Due to the rising tension in Europe and concerns over further Soviet expansion, American planners came up with a contingency plan code-named Operation Dropshot in 1949. It considered possible nuclear and conventional war with the Soviet Union and its allies in order to counter a Soviet takeover of Western Europe, the Near East and parts of Eastern Asia that they anticipated would begin around 1957. In response, the US would saturate the Soviet Union with atomic and high-explosive bombs, and then invade and occupy the country. In later years, to reduce military expenditures while countering Soviet conventional strength, President Dwight Eisenhower would adopt a strategy of massive retaliation, relying on the threat of a US nuclear strike to prevent non-nuclear incursions by the Soviet Union in Europe and elsewhere. The approach entailed a major buildup of US nuclear forces and a corresponding reduction in America's non-nuclear ground and naval strength. The Soviet Union viewed these developments as "atomic blackmail".

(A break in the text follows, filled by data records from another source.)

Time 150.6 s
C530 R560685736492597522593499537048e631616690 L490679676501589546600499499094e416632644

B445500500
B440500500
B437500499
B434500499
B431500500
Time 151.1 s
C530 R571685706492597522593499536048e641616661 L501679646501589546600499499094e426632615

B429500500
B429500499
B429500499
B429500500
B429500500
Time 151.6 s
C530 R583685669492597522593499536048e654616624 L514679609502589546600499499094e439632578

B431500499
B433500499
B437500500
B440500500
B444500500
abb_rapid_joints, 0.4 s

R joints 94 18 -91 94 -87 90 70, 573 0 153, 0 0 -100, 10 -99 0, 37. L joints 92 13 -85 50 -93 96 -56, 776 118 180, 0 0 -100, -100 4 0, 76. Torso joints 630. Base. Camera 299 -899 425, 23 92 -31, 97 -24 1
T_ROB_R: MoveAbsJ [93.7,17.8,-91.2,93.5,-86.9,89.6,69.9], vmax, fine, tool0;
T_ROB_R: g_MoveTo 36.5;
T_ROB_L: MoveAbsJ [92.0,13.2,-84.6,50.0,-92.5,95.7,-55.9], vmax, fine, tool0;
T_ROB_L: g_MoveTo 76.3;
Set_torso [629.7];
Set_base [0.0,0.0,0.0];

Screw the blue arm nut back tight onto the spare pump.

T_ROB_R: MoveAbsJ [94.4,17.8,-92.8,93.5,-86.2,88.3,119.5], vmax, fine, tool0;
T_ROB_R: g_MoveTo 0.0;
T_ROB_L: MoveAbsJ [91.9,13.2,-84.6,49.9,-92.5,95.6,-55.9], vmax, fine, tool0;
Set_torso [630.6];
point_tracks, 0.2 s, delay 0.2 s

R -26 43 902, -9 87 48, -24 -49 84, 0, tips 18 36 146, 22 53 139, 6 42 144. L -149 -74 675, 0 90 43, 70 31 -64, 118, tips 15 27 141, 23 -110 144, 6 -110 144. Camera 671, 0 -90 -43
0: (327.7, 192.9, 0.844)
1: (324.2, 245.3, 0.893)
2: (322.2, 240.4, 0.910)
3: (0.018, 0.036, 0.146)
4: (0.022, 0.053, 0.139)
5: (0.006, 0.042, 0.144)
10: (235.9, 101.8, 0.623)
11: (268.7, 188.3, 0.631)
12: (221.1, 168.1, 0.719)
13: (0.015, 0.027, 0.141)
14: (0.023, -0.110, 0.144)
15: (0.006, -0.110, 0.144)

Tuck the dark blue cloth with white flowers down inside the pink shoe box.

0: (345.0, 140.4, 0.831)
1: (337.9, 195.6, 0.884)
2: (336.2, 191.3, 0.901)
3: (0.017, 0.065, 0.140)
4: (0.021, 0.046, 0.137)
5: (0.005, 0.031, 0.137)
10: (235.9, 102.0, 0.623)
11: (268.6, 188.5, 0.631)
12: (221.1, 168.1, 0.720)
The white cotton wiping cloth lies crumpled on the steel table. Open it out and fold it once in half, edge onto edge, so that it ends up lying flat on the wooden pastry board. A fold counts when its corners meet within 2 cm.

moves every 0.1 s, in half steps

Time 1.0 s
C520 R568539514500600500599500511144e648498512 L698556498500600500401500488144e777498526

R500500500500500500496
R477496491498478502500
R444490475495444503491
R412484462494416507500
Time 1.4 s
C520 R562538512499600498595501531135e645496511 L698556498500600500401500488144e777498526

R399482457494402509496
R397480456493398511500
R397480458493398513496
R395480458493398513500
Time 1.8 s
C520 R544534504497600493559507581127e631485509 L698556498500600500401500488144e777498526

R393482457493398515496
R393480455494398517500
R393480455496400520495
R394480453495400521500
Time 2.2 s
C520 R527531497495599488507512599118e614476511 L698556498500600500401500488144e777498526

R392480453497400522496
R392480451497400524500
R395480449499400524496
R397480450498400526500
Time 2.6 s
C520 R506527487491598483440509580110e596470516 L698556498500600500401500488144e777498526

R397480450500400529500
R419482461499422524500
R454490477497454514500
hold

In Greece, civil war broke out in 1946 between Anglo-American-supported royalist forces and communist-led forces, with the royalist forces emerging as the victors. The US launched a massive programme of military and economic aid to Greece and to neighbouring Turkey, arising from a fear that the Soviet Union stood on the verge of breaking through the NATO defence line to the oil-rich Middle East. On 12 March 1947, to gain Congressional support for the aid, President Truman described the aid as promoting democracy in defence of the "free world", a principle that became known as the Truman Doctrine.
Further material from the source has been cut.